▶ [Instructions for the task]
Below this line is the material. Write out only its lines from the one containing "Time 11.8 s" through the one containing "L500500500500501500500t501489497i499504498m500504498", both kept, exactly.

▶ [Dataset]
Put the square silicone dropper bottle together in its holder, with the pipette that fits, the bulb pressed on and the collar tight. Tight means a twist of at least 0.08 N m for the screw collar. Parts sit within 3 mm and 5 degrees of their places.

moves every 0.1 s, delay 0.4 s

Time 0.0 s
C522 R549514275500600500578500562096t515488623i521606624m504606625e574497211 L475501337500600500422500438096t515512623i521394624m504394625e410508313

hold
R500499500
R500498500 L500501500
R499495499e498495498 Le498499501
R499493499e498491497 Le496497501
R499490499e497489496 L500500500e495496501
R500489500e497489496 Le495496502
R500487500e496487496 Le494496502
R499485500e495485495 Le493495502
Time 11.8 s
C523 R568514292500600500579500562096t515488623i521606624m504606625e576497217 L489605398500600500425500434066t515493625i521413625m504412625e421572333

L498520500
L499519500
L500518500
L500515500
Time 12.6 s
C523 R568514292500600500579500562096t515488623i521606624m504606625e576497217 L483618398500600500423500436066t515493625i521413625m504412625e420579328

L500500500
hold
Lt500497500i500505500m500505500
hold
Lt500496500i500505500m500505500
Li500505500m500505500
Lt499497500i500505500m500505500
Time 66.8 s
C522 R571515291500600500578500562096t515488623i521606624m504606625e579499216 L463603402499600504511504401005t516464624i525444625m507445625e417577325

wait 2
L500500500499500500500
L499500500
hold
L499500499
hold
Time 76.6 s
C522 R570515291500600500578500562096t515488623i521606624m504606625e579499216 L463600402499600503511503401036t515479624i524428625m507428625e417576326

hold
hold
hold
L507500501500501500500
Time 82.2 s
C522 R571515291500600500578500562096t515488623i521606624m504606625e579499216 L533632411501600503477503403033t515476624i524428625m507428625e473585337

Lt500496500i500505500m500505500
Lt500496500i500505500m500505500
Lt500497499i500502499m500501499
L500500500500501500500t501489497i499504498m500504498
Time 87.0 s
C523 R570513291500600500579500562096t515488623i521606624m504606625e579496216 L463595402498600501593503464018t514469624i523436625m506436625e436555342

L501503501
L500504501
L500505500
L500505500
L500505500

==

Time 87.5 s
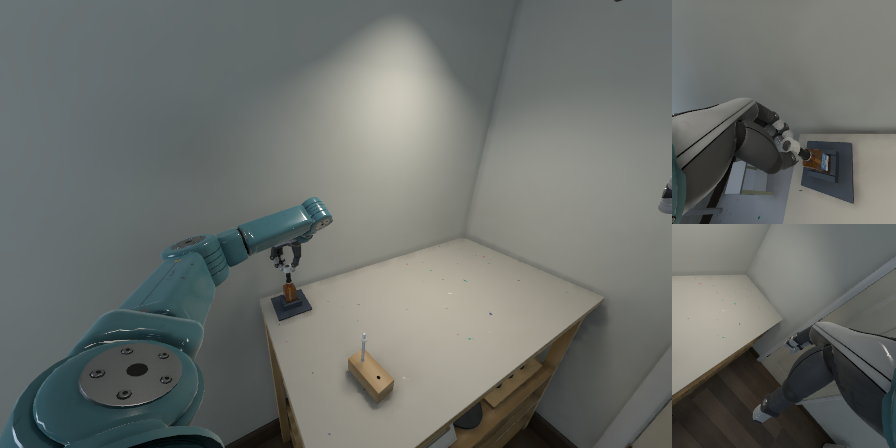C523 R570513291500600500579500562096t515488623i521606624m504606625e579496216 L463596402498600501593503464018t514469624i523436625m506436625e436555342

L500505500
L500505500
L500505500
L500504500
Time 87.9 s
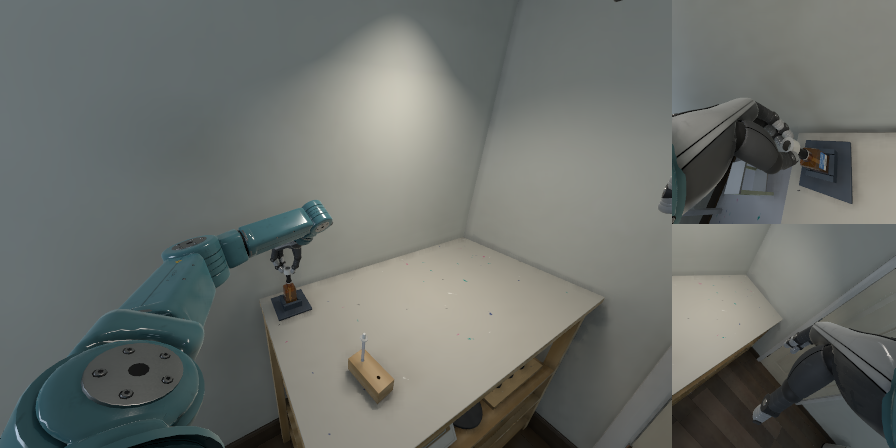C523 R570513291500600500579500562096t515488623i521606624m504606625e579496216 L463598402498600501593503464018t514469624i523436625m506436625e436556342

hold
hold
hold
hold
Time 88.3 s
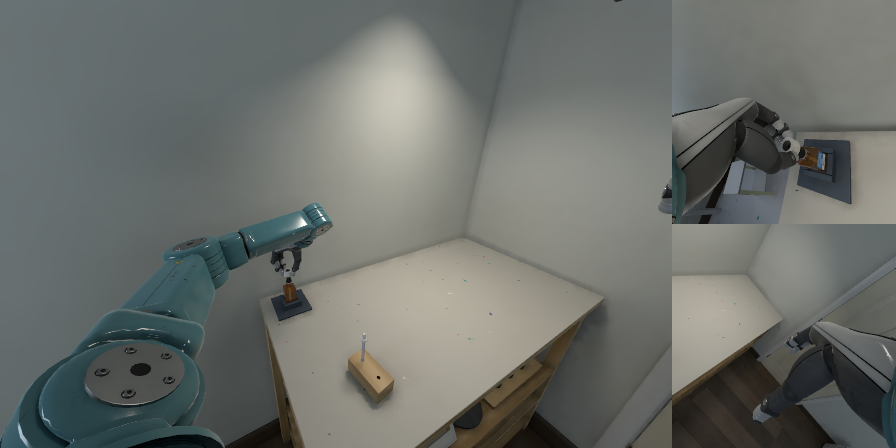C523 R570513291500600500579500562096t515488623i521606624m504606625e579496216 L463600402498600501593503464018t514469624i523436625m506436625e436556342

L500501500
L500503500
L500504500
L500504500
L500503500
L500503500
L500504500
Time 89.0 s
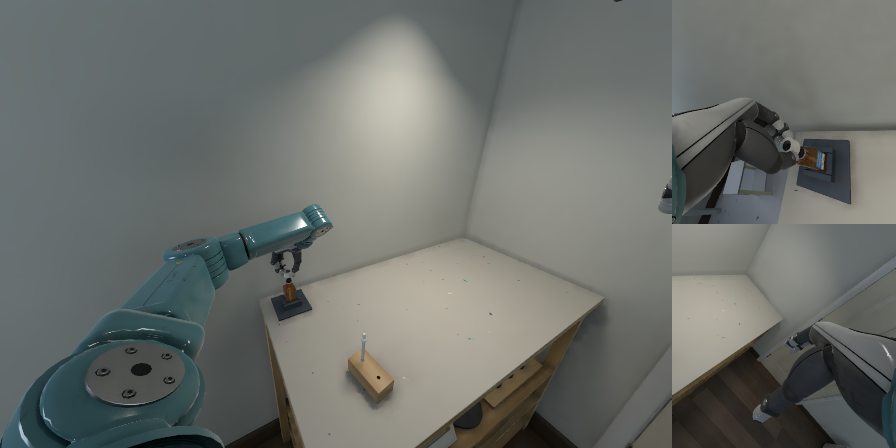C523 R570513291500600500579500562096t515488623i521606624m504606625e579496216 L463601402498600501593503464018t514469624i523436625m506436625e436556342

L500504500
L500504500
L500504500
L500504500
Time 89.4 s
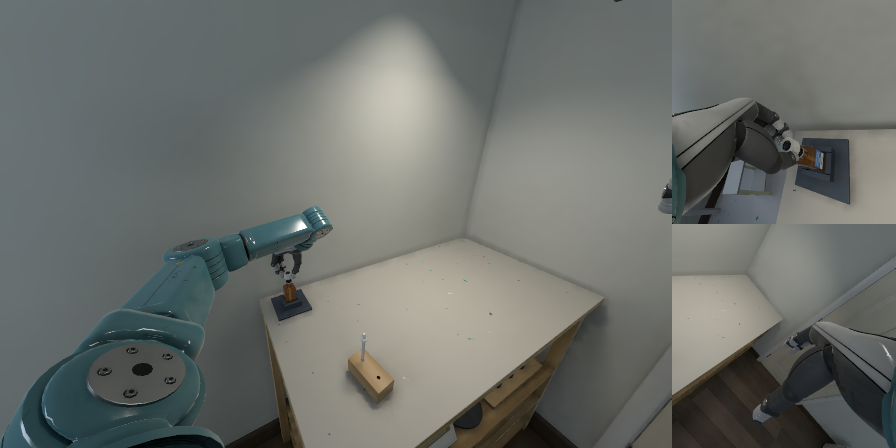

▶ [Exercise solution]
Time 11.8 s
C523 R568514292500600500579500562096t515488623i521606624m504606625e576497217 L489605398500600500425500434066t515493625i521413625m504412625e421572333

L498520500
L499519500
L500518500
L500515500
Time 12.6 s
C523 R568514292500600500579500562096t515488623i521606624m504606625e576497217 L483618398500600500423500436066t515493625i521413625m504412625e420579328

L500500500
hold
Lt500497500i500505500m500505500
hold
Lt500496500i500505500m500505500
Li500505500m500505500
Lt499497500i500505500m500505500
Time 66.8 s
C522 R571515291500600500578500562096t515488623i521606624m504606625e579499216 L463603402499600504511504401005t516464624i525444625m507445625e417577325

wait 2
L500500500499500500500
L499500500
hold
L499500499
hold
Time 76.6 s
C522 R570515291500600500578500562096t515488623i521606624m504606625e579499216 L463600402499600503511503401036t515479624i524428625m507428625e417576326

hold
hold
hold
L507500501500501500500
Time 82.2 s
C522 R571515291500600500578500562096t515488623i521606624m504606625e579499216 L533632411501600503477503403033t515476624i524428625m507428625e473585337

Lt500496500i500505500m500505500
Lt500496500i500505500m500505500
Lt500497499i500502499m500501499
L500500500500501500500t501489497i499504498m500504498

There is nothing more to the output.